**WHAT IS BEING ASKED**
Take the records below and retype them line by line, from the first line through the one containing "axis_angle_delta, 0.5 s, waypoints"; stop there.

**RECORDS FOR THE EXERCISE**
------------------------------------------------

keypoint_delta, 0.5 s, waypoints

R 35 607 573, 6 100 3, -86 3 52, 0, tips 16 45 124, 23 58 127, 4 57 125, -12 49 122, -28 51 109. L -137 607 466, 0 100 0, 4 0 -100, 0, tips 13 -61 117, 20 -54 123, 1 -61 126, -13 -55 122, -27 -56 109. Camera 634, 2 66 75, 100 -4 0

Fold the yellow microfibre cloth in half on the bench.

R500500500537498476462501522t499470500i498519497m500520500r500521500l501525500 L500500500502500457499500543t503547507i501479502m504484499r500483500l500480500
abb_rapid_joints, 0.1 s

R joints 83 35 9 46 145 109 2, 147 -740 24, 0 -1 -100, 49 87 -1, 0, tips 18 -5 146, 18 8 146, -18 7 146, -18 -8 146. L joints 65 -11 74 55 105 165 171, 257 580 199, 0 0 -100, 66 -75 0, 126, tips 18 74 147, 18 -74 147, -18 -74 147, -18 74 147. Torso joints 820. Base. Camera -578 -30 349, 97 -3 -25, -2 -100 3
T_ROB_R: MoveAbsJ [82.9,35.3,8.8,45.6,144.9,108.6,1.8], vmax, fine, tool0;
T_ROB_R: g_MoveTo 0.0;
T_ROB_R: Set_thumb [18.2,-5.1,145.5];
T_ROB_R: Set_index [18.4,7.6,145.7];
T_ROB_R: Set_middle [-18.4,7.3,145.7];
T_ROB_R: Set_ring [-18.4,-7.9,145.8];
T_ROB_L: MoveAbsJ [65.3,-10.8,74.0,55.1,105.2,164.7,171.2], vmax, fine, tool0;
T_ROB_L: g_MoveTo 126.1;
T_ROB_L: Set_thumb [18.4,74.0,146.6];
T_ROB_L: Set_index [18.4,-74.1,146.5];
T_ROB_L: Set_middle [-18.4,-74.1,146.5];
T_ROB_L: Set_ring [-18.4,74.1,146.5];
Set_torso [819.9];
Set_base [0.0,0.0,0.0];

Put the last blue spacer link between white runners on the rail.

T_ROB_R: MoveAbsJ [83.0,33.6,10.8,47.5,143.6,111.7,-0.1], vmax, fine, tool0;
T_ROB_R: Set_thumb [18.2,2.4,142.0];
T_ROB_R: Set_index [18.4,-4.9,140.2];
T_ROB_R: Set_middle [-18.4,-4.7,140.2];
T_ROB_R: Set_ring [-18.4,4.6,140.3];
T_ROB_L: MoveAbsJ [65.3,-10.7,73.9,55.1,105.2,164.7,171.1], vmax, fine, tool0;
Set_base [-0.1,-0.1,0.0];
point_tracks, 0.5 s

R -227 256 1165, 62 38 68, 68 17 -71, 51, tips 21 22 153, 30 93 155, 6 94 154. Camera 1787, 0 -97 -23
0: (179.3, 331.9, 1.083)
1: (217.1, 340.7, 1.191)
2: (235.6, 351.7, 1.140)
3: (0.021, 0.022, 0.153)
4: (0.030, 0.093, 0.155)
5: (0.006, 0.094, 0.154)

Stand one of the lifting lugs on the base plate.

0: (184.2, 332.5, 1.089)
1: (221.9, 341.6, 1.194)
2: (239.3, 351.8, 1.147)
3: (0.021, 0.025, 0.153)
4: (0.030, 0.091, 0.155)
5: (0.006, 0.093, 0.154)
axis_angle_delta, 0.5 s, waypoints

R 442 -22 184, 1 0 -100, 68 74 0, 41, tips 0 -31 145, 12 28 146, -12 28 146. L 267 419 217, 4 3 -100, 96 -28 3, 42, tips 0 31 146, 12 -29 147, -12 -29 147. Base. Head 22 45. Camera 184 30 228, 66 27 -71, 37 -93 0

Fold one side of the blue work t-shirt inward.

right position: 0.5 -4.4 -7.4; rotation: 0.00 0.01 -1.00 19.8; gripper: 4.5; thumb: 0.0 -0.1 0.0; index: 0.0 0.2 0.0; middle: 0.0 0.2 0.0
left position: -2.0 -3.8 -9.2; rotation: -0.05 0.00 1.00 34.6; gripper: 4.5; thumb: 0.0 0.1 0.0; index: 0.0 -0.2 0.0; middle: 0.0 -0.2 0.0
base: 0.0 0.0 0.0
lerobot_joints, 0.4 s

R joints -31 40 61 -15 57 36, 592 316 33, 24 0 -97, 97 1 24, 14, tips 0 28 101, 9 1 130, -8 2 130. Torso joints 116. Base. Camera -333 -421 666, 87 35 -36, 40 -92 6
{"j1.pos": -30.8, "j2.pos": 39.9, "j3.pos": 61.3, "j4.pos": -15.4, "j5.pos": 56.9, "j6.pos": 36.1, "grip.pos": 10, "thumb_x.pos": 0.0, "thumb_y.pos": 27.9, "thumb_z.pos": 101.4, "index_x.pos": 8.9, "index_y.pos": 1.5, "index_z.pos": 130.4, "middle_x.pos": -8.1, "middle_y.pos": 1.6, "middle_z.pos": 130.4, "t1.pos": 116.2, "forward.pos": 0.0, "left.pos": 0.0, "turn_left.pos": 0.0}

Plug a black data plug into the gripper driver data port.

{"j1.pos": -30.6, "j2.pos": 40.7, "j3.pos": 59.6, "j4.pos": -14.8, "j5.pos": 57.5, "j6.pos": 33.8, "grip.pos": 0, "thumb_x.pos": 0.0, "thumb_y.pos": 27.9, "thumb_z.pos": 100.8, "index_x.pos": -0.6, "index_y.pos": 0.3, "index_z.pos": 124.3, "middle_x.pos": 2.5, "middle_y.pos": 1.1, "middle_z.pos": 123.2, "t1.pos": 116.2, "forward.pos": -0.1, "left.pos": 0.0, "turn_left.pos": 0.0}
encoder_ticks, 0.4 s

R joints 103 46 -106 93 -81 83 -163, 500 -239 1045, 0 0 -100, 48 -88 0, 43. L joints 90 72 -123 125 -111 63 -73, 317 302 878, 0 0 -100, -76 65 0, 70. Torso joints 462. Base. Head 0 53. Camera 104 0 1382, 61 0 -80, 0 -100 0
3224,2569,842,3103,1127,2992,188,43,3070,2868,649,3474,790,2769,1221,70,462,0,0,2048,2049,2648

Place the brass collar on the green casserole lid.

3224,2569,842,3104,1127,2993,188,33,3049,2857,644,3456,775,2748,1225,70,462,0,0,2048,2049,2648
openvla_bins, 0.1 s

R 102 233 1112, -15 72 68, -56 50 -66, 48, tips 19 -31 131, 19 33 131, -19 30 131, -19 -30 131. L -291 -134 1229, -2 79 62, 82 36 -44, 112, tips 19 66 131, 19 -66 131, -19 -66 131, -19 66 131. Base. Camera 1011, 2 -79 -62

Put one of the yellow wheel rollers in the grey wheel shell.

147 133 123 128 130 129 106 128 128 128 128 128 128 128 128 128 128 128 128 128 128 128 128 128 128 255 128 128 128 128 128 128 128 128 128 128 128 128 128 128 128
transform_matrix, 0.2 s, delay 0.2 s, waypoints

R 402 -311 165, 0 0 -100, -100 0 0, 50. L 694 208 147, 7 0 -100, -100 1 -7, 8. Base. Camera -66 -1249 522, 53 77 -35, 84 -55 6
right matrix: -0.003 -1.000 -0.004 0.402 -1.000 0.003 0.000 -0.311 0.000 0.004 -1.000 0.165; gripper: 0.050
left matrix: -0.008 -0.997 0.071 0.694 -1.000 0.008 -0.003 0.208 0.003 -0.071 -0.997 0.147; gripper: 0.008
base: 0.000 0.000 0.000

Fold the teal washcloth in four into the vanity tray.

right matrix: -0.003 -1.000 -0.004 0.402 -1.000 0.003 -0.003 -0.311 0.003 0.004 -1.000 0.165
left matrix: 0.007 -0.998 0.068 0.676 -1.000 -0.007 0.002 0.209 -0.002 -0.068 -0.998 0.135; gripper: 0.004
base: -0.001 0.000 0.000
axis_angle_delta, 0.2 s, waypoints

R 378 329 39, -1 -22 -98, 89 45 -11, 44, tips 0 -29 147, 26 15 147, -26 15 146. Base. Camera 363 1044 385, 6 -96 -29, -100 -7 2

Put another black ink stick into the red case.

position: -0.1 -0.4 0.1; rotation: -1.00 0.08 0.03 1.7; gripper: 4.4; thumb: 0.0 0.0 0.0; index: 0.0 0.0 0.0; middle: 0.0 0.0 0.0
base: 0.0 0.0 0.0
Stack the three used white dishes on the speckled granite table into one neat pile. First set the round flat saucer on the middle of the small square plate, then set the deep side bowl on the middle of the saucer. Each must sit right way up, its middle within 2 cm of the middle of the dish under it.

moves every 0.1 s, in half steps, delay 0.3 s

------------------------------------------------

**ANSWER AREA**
keypoint_delta, 0.5 s, waypoints

R 35 607 573, 6 100 3, -86 3 52, 0, tips 16 45 124, 23 58 127, 4 57 125, -12 49 122, -28 51 109. L -137 607 466, 0 100 0, 4 0 -100, 0, tips 13 -61 117, 20 -54 123, 1 -61 126, -13 -55 122, -27 -56 109. Camera 634, 2 66 75, 100 -4 0

Fold the yellow microfibre cloth in half on the bench.

R500500500537498476462501522t499470500i498519497m500520500r500521500l501525500 L500500500502500457499500543t503547507i501479502m504484499r500483500l500480500
abb_rapid_joints, 0.1 s

R joints 83 35 9 46 145 109 2, 147 -740 24, 0 -1 -100, 49 87 -1, 0, tips 18 -5 146, 18 8 146, -18 7 146, -18 -8 146. L joints 65 -11 74 55 105 165 171, 257 580 199, 0 0 -100, 66 -75 0, 126, tips 18 74 147, 18 -74 147, -18 -74 147, -18 74 147. Torso joints 820. Base. Camera -578 -30 349, 97 -3 -25, -2 -100 3
T_ROB_R: MoveAbsJ [82.9,35.3,8.8,45.6,144.9,108.6,1.8], vmax, fine, tool0;
T_ROB_R: g_MoveTo 0.0;
T_ROB_R: Set_thumb [18.2,-5.1,145.5];
T_ROB_R: Set_index [18.4,7.6,145.7];
T_ROB_R: Set_middle [-18.4,7.3,145.7];
T_ROB_R: Set_ring [-18.4,-7.9,145.8];
T_ROB_L: MoveAbsJ [65.3,-10.8,74.0,55.1,105.2,164.7,171.2], vmax, fine, tool0;
T_ROB_L: g_MoveTo 126.1;
T_ROB_L: Set_thumb [18.4,74.0,146.6];
T_ROB_L: Set_index [18.4,-74.1,146.5];
T_ROB_L: Set_middle [-18.4,-74.1,146.5];
T_ROB_L: Set_ring [-18.4,74.1,146.5];
Set_torso [819.9];
Set_base [0.0,0.0,0.0];

Put the last blue spacer link between white runners on the rail.

T_ROB_R: MoveAbsJ [83.0,33.6,10.8,47.5,143.6,111.7,-0.1], vmax, fine, tool0;
T_ROB_R: Set_thumb [18.2,2.4,142.0];
T_ROB_R: Set_index [18.4,-4.9,140.2];
T_ROB_R: Set_middle [-18.4,-4.7,140.2];
T_ROB_R: Set_ring [-18.4,4.6,140.3];
T_ROB_L: MoveAbsJ [65.3,-10.7,73.9,55.1,105.2,164.7,171.1], vmax, fine, tool0;
Set_base [-0.1,-0.1,0.0];
point_tracks, 0.5 s

R -227 256 1165, 62 38 68, 68 17 -71, 51, tips 21 22 153, 30 93 155, 6 94 154. Camera 1787, 0 -97 -23
0: (179.3, 331.9, 1.083)
1: (217.1, 340.7, 1.191)
2: (235.6, 351.7, 1.140)
3: (0.021, 0.022, 0.153)
4: (0.030, 0.093, 0.155)
5: (0.006, 0.094, 0.154)

Stand one of the lifting lugs on the base plate.

0: (184.2, 332.5, 1.089)
1: (221.9, 341.6, 1.194)
2: (239.3, 351.8, 1.147)
3: (0.021, 0.025, 0.153)
4: (0.030, 0.091, 0.155)
5: (0.006, 0.093, 0.154)
axis_angle_delta, 0.5 s, waypoints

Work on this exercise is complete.